Warm weather on both days meant festival style bordering on flesh parade and a large percentage of the ethnically diverse crowd came dressed (and undressed) in all varieties of rave wear including the ubiquitous furry boots and tutus along with fairy wings, fangs, fluorescent contact lenses, and at least one elaborate chicken costume.
“The electronic dance movement is about a culture where we can all come together and be whatever we really are and let that inner freak come out,” said a young guy from Chico, California who would identify himself only as the Cat in the Hat. “It’s important to know that we’re not just a bunch of kids getting messed up on drugs.”
Impeccable sound at each stage (two tents, two outdoor) upped the output from youth movement heroes including Alvin Risk, Datsik, Zedd and Dillon Francis, whose Saturday night show was one of the weekend’s best attended. Donning a suit and smiling for much of the set, Francis thrilled the hometown crowd with his signature moombahton before Zedd came onstage and wrapped the night in the OWSLA tent with a body vibrating showing that ended just as Skrillex got to work closing out the festival on the mainstage. This performance, classic Skrillex digital shit storm complete with vaguely nightmarish ADD-influenced visuals, sent the crowd into spasms of bass/noise-induced ecstasy from the front row all the way to the back of the park. No surprise there.

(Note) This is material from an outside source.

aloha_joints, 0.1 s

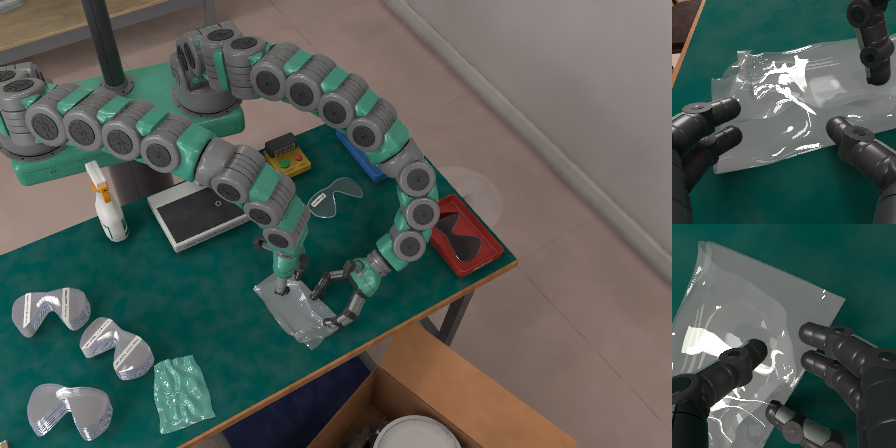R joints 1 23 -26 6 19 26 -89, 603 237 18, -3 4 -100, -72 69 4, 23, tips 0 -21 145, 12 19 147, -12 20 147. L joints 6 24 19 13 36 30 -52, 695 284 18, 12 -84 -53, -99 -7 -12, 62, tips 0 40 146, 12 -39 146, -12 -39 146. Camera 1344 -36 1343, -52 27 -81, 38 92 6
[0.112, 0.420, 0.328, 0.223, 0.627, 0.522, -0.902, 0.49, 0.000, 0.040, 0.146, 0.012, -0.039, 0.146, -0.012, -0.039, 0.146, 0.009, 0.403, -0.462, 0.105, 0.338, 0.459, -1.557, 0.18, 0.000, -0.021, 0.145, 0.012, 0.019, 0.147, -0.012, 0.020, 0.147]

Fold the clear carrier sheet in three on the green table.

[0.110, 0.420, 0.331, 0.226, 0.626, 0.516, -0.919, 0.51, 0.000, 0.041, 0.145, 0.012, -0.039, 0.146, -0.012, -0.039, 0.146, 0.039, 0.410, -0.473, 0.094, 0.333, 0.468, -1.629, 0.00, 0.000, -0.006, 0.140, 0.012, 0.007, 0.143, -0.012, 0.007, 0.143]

Other fest highlights included loud sound electro tinged rock from Miike Snow, a prolific set of chopped and screwed dub from AarabMuzik, the ever-infectious disco pop stylings of Chromeo, A-Trak, who closed the Fool’s Gold tent on Friday and threw down an early evening show the next day on the main stage, and a DJ set from a relaxed looking James Murphy.
Overall, the weekend’s vibe was tight without feeling totalitarian, fun, uncompromised in its coolness and fresh in terms of featuring the best of EDM’s new generation while maintaining the heavy as a brick dance sound style that has rightfully elevated HARD to a worldwide brand.